Take the combat, for instance. While BioShock 2’s 1-2 plasmid and weapon combos remain unique, the scarceness of new plasmids disappoints. The only true new arrival is called Scout, which grants you invisibility and allows you to scope out the trials that await without being detected. It proves to be fun and useful, but there should be more like it. While upgrade extensions of popular plasmids like Incinerate and Winter Blast are exciting–upgrading your Electro Bolt to create huge electrical storms is a blast–the plasmid side of the combat ultimately feels too familiar. Since the plasmids were always the best aspect of BioShock’s combat, this is a disheartening revelation. Incorporating existing plasmids with several new ones is tricky given quick selection mechanics, but more variety is needed. Maybe other shooters can get away with familiar weapon line-ups in their iterations, but most sequels also change up their surroundings. That being said, do look out for a cameo from a special new plasmid towards the end, one that’s well worth the wait.

The physical weapons offer a bit more variety, including access to the Big Daddy’s signiture rivet gun and drill. His devastating drill rush attack is also an absolute delight, as he launches himself into enemies at ferocious speed. Other weapons return in slightly different guises–like the substitution of a speargun for the original game’s crossbow–but it’s the increased focus on the trap ammunition that keeps things interesting.

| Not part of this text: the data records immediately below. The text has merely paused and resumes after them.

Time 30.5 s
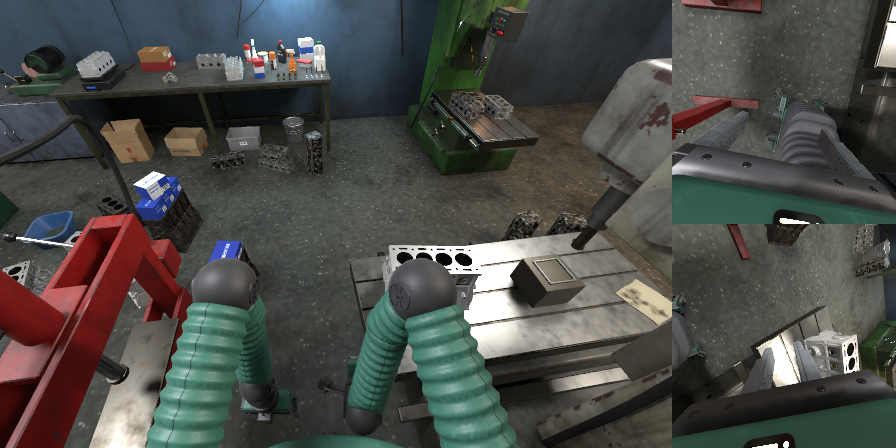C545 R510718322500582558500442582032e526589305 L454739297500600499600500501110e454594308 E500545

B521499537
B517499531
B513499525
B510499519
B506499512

While the ADAM-loving Little Sisters do return, you can now do more than just harvest or rescue them. Choosing to adopt a Little Sister allows them to gather ADAM from corpses for you, but doing so invites an assault from vitriolic splicers that’ll keep attacking until she finishes her job. To deal with this, you can lay out elaborate defenses with weapons that include proximity mines, mini turrets, and electrical lines. While this may not be wholly original, it’s still plenty of fun, though it does get cyclical by the sixteenth attack.

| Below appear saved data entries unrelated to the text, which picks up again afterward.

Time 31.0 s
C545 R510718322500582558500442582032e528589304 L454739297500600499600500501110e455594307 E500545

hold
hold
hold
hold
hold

While the Little Sisters haven’t changed much, the new lass in town–the Big Sister–is an entirely different threat. Perhaps BioShock 2’s female take on the Big Daddy sums up the game best. She is undoubtedly powerful and striking, her ninja array of attacks and effortless strength making her a tough cookie. But you’re prepared for her now, and you know the drill – pun shamefully intended. Maybe it’s the familiarity of the setting or your new stronger shell, but its hard to find her as awe-inspiring as the lumbering Big Daddy was in the original game, coming at you like a cannon fired from hell. Perhaps the fear factor is the biggest casualty of a return to Rapture, as the same old hit-run-and-loot gameplay within the familiar luminous blue does make BioShock 2 feel like Rapture circa 1960, for better or for worse.

Yet, while entirely valid, all of these comparisons to the previous game are harsh, as the sequel is still a fantastic title that is a must-play for BioShock fans. It’s not the disaster that it could have been, far from it in fact, and the original’s wow factor was never replaceable. Ultimately, the enthusiasm remains to explore every nook and cranny of the grand, broken metropolis dry, and that’s what makes BioShock 2 a stirring success. It’s time to book your return trip – don’t keep Big Daddy waiting.